Experienced talent has always been a rare find, though the digital revolution is intensifying the scarcity. In fact, the quest for tech talent has grown exponentially because the need for digital products and data-driven services has grown exponentially. Any faltering of digital technology can now bring society to a halt. Hence, the booming demand for mission-critical IT and all the engineers, data scientists, and business analysts who enable it.
Meanwhile, we’re also witnessing how many talented workers are stuck in a corporate framework that doesn’t do justice to their talents and forces them to grin and bear their way through rules and conventions. These individuals have creativity and problem-solving skills that get stifled in siloed organizations. In these situations, experts are unable to make decisions, especially when such decisions benefit from interdisciplinary expertise and interdepartmental cooperation. For example, an enterprise architect might have the right solution in mind, but no seat at the table to convey the idea to stakeholders, much less execute it. Instead, that architect would have to tell a domain architect to tell a solution architect to tell the lead engineer to tell the developers exactly what to do. By the time the developers start tapping on their keyboards, time, hourly wages, and a lot of information have been lost along the way, while the enterprise architect must turn attention elsewhere. In other words, these talented individuals don’t feel they can make a difference at work or, ultimately, make a real impact on society.

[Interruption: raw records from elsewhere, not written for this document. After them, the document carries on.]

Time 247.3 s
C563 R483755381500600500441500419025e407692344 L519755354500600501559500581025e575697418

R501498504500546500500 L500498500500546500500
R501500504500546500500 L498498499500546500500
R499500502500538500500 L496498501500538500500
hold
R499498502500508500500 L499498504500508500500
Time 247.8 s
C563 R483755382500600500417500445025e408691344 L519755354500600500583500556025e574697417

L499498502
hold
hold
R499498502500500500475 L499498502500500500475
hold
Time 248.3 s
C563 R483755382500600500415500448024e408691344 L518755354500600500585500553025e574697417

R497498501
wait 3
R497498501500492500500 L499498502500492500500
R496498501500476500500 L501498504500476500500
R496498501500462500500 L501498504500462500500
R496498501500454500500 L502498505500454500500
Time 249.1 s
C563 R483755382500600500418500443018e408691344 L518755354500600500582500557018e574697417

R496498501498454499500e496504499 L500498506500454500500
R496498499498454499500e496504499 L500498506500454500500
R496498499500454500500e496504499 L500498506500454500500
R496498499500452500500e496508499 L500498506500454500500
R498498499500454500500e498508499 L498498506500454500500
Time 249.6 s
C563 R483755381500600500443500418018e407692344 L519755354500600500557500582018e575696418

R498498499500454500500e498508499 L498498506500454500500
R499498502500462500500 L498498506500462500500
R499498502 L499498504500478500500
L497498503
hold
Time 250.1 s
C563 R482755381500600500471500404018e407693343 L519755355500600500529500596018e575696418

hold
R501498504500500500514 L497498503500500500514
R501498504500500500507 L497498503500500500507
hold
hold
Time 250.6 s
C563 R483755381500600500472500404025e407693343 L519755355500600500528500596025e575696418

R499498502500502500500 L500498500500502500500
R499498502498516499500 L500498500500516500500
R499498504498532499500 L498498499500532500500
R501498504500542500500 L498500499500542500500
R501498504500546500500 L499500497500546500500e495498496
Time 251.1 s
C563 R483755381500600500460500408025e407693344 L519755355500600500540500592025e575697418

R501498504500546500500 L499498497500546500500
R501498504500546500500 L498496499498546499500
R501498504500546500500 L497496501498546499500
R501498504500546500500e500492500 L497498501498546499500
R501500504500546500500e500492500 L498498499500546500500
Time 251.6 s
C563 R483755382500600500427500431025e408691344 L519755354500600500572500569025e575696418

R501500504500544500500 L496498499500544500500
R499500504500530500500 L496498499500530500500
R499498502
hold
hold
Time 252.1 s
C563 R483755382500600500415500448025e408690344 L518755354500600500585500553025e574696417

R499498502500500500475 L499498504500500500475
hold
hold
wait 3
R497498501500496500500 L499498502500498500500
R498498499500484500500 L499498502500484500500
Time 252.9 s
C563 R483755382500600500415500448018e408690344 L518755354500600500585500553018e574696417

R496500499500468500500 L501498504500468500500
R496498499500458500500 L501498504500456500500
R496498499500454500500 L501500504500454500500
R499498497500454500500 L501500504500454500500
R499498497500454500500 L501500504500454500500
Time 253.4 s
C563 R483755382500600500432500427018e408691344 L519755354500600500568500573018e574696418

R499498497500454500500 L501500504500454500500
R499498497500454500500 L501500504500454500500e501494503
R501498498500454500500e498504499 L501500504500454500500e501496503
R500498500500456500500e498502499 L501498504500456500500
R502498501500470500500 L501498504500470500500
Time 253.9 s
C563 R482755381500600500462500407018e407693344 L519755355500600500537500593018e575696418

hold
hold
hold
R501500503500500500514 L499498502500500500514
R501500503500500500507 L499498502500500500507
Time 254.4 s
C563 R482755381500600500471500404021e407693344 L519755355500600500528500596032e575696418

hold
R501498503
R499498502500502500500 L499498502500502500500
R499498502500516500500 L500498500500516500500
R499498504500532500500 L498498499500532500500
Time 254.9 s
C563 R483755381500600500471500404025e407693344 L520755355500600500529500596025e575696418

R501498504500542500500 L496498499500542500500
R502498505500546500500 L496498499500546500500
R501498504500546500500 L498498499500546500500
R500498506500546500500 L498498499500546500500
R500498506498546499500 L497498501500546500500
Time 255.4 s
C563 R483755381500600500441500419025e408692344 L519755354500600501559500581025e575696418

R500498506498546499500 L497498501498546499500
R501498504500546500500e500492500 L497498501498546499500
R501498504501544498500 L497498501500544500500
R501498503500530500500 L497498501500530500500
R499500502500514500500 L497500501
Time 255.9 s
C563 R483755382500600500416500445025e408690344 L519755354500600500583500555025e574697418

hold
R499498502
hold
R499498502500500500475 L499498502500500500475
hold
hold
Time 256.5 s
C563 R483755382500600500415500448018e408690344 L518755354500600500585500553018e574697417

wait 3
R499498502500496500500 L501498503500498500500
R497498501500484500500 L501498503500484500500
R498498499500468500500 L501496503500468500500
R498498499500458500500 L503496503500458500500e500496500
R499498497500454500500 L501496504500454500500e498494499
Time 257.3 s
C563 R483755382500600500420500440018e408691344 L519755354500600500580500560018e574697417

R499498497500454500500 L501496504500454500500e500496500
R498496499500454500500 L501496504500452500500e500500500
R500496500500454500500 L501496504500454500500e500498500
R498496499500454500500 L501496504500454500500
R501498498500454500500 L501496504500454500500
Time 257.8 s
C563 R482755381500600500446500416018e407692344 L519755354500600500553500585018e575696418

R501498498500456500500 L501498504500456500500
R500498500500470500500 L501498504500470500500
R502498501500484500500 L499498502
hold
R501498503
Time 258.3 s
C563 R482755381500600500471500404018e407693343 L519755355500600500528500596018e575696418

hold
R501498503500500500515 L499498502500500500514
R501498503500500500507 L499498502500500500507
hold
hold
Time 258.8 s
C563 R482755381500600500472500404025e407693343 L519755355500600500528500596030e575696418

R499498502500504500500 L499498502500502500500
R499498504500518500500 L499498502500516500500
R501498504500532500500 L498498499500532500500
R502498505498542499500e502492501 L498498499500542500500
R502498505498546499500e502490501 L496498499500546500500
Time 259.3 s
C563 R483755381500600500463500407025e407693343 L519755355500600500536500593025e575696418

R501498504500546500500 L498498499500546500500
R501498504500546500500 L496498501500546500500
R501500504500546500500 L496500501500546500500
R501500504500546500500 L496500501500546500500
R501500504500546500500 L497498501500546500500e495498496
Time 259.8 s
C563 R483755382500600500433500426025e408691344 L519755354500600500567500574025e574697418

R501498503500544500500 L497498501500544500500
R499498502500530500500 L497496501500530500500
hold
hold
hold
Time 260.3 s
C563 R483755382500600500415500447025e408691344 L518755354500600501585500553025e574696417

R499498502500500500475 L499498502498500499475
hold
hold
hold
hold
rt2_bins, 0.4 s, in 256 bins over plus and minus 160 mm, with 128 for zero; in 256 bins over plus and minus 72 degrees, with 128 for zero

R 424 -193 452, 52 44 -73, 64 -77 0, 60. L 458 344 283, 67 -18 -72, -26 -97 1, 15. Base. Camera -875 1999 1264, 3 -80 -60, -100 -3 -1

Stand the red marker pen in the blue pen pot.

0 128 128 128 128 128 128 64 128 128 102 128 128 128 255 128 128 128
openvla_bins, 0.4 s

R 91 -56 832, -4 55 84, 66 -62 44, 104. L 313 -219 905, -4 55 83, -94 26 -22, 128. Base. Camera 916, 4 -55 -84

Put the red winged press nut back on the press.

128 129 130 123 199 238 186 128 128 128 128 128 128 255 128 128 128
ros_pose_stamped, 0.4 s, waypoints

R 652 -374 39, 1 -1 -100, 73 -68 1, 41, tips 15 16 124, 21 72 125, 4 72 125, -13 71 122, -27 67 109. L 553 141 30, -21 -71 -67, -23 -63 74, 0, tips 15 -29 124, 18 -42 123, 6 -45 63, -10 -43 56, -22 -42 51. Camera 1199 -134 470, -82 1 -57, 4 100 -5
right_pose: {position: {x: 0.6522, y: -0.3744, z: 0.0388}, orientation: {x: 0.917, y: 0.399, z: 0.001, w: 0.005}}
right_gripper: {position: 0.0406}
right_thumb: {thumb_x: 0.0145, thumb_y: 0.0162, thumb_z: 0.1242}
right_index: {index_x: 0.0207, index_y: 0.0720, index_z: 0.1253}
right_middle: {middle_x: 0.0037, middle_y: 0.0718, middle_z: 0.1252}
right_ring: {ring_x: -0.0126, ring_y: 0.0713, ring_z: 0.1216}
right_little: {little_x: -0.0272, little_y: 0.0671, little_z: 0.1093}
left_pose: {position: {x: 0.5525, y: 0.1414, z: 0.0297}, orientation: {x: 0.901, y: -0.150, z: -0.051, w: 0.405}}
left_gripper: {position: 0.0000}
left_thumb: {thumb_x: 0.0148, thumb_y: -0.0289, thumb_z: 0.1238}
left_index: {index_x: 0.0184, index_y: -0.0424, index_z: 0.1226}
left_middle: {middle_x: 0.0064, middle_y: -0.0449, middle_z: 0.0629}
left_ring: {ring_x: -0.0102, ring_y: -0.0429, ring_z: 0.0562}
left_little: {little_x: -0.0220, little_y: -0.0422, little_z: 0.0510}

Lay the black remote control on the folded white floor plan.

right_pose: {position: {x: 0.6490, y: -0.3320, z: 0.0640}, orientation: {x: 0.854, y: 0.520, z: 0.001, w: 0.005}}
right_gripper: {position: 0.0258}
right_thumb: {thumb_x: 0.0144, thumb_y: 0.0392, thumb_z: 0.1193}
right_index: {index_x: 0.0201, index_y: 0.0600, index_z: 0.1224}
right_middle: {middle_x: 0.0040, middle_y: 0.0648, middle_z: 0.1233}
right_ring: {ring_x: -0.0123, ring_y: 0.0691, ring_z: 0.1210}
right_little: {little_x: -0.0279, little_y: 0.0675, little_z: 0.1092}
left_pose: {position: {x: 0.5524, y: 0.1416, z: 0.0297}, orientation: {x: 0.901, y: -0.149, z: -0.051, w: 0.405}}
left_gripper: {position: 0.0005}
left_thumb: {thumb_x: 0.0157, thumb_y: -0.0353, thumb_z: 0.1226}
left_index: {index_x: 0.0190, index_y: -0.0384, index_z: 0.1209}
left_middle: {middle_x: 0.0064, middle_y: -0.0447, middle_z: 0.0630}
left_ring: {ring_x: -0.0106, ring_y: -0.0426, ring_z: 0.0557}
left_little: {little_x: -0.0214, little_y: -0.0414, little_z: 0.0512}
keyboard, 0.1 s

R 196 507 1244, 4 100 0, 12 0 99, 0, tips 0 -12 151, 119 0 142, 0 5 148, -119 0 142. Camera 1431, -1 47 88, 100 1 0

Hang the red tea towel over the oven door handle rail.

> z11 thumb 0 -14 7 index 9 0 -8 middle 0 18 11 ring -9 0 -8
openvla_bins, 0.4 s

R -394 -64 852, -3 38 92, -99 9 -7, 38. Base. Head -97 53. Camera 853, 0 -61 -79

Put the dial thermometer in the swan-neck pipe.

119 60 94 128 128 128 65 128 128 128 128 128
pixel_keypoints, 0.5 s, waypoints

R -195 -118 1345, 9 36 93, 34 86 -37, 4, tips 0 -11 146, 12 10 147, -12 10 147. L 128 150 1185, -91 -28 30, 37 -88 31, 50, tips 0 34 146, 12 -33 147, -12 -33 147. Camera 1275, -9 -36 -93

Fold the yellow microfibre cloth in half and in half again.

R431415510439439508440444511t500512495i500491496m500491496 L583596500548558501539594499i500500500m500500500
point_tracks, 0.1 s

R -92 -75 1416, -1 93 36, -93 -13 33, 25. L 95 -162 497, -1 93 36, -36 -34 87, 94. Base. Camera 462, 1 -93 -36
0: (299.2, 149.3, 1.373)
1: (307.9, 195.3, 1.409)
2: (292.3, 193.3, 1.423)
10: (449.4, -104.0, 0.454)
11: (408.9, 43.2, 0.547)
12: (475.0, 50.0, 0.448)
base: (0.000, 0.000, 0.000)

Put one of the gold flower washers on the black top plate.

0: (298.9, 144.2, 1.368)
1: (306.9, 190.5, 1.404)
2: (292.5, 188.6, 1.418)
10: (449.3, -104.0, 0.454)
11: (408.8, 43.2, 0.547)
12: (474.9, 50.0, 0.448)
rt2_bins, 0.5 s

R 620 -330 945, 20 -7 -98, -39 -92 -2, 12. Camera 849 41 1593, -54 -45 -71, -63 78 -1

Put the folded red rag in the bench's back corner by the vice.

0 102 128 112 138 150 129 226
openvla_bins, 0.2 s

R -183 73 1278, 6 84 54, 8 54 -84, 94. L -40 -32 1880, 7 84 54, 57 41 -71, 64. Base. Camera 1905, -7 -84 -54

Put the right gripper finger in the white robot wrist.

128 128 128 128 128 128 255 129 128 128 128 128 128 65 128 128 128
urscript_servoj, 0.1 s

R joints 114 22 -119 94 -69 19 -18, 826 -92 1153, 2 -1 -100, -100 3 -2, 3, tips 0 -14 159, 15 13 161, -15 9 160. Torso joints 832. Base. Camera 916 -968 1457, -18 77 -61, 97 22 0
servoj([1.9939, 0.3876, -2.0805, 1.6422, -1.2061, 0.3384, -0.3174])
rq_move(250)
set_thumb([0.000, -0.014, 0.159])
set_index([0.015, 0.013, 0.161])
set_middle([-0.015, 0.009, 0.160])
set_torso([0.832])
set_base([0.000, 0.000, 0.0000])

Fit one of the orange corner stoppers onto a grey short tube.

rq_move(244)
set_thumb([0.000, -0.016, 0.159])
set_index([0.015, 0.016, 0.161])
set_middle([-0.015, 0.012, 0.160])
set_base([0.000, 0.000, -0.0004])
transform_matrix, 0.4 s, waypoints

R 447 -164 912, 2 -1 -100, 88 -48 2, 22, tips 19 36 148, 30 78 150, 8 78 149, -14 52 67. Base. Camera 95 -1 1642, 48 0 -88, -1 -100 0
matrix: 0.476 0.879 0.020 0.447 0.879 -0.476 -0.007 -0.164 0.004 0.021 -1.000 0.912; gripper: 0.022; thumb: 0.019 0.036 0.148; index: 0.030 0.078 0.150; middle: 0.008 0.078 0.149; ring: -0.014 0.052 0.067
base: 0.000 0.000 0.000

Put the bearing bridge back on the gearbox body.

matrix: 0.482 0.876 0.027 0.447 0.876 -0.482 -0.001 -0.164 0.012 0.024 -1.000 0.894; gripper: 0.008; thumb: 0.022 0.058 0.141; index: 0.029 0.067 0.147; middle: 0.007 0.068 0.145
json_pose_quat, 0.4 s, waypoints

But what if things could be done differently?
Uniting and empowering experts
From day one, our company chose to define only one KPI: 100% customer satisfaction. We did this by organizing ourselves into multidisciplinary dedicated customer teams, teams whose whole is greater than the sum of its parts – that is, whose expertise as a group exceeds the tallied knowledge of its individual experts. This arrangement has always been logical because working in a close-knit unit permits us to provide the best service we can to customers and deliver on our only KPI. As we regularly state, we put experts in the lead. Because why would you call in an expert at the last minute, only after exhausting all your other resources (human, financial, or otherwise)? Why not have an expert on the job the moment a solution buds from an idea into a project rather than waiting until it has turned into a problem?
Since we work closely with our customers, our teams comprise both our own experts and their experts working side by side. So, while we have a spectrum of specialists, our customers have their own smart, skilled workers who know their companies and industries more intimately than we do. Moreover, all the experts learn to cross over into each other’s technical domains, absorb and disperse knowledge, and release new insights into the feedback loop. The impact then becomes richer, more multidimensional, and ultimately closer to that 100%. By implication, we share both the freedom of decision-making and the responsibility of our choices. This model has proven to be a successful response to complex customer situations that demand speed, stability, and change.